It doesn't do as much error checking as you want, but it was good enough for my purposes.

At any rate, the fact that it's trivial to wrap this up yourself (and even more so if you just write functions called band/bor/bxor instead of wrapping them up in a subclass) implies to me that, if it's not used all that often, it doesn't need to be on the builtin types.
msg257748 - (view) Author: STINNER Victor (vstinner) * (Python committer) Date: 2016-01-08 10:24
> I'm very skeptical of this. I expect it would cause quite a few surprises for people who aren't used to bitmask operations on integers, let alone on (byte) strings.
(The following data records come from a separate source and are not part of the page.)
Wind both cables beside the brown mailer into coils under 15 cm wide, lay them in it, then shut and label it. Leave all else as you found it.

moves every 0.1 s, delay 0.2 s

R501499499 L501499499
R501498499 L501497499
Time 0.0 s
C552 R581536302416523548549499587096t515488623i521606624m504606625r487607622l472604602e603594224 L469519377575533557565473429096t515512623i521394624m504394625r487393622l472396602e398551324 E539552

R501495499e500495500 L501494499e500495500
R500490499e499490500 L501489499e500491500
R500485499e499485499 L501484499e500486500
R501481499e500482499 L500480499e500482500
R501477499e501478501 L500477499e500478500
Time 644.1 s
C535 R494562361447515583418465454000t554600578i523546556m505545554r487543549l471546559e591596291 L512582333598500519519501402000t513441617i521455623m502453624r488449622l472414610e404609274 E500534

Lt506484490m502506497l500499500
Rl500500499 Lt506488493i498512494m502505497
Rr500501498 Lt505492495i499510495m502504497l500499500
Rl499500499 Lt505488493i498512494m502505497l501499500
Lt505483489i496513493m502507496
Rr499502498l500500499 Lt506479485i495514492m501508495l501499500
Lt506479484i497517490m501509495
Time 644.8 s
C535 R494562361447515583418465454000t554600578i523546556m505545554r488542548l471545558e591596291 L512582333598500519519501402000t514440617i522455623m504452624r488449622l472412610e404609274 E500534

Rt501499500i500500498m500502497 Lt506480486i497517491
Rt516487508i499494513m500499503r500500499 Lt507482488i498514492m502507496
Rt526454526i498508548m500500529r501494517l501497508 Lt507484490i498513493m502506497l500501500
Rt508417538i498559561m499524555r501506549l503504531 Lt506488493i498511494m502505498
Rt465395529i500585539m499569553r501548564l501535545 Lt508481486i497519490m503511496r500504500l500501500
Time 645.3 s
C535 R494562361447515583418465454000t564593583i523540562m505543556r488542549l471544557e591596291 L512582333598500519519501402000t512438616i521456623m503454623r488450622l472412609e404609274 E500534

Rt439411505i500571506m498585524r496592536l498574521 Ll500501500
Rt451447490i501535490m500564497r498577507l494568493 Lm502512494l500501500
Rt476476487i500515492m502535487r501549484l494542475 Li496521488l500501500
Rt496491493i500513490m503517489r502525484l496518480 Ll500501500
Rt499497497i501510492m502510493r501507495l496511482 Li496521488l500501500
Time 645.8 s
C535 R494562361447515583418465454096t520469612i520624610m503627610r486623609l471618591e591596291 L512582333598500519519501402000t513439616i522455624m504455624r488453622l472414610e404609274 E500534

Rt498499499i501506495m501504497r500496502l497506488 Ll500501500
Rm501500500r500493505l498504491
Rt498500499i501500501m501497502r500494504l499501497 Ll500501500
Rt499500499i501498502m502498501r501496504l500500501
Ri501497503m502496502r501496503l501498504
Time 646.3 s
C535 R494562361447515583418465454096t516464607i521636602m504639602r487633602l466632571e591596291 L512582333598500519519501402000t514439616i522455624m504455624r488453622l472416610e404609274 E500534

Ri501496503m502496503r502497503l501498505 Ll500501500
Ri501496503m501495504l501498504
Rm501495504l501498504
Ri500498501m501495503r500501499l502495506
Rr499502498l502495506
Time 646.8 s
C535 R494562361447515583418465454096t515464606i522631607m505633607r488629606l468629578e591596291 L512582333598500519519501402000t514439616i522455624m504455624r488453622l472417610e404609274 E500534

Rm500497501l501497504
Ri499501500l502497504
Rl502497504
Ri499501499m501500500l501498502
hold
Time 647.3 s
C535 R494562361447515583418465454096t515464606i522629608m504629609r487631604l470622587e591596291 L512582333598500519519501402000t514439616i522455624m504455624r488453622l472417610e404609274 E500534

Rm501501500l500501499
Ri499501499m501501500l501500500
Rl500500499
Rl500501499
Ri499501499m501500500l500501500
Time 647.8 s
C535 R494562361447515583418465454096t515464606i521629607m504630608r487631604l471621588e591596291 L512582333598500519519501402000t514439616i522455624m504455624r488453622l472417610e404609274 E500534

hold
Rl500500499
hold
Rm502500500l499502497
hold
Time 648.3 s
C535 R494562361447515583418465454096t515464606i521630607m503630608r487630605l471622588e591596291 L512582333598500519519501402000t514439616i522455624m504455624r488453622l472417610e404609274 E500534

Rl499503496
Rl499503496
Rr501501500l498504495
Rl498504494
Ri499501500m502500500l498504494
Maybe it makes more sense to implement such operation on the array.array type? But only for integer types (ex: not for 'd', float)?
msg257754 - (view) Author: Martin Panter (martin.panter) * (Python committer) Date: 2016-01-08 12:15
FWIW a long time ago I wanted fast XORing of 512-byte “sectors” of Rar files. Initially I think I used array.array with the largest word size available, or numpy if available. Later when I learnt more Python I discovered the int.from_bytes() trick, and used int(hexlify(...), 16) in Python 2. So I guess the array module was a relatively obvious place to look, and the long integer trick was unexpected (I’d never programmed with unlimited size integers before).

Serhiy’s bit array idea also seems interesting. I bet somebody has already written a package. Maybe it could also be useful for things like Huffman encoding, where you string various bit strings together into a sequence of bytes. But I do wonder if all these things are too specialized for Python’s standard library.
msg257755 - (view) Author: Christian Heimes (christian.heimes) * (Python committer) Date: 2016-01-08 12:57
Serhiy’s bitarray idea has another benefit. Bit masking is only haft of the story. Since Python's int type has no length information, it not possible to handle shifting with overflow and rotation. A bit array can provide bit shifting ops like rshift, lshift, rotr and rotl.
msg257761 - (view) Author: Andrew Barnert (abarnert) * Date: 2016-01-08 14:35
There are a number of existing libraries on PyPI for bit arrays and bit sets. There are a lot more API choices than you'd think of in advance, and between them they explore most of the useful space. And I don't think any of them need to be in the stdlib.
msg257765 - (view) Author: Марк Коренберг (socketpair) * Date: 2016-01-08 16:39
Just mention it here :)

https://github.com/KeepSafe/aiohttp/issues/686
msg257911 - (view) Author: cowlicks (cowlicks) Date: 2016-01-10 14:48
I've attached a diff that adds ^, |, and & to bytes and bytearray object on the master branch (err the analogous hg thing).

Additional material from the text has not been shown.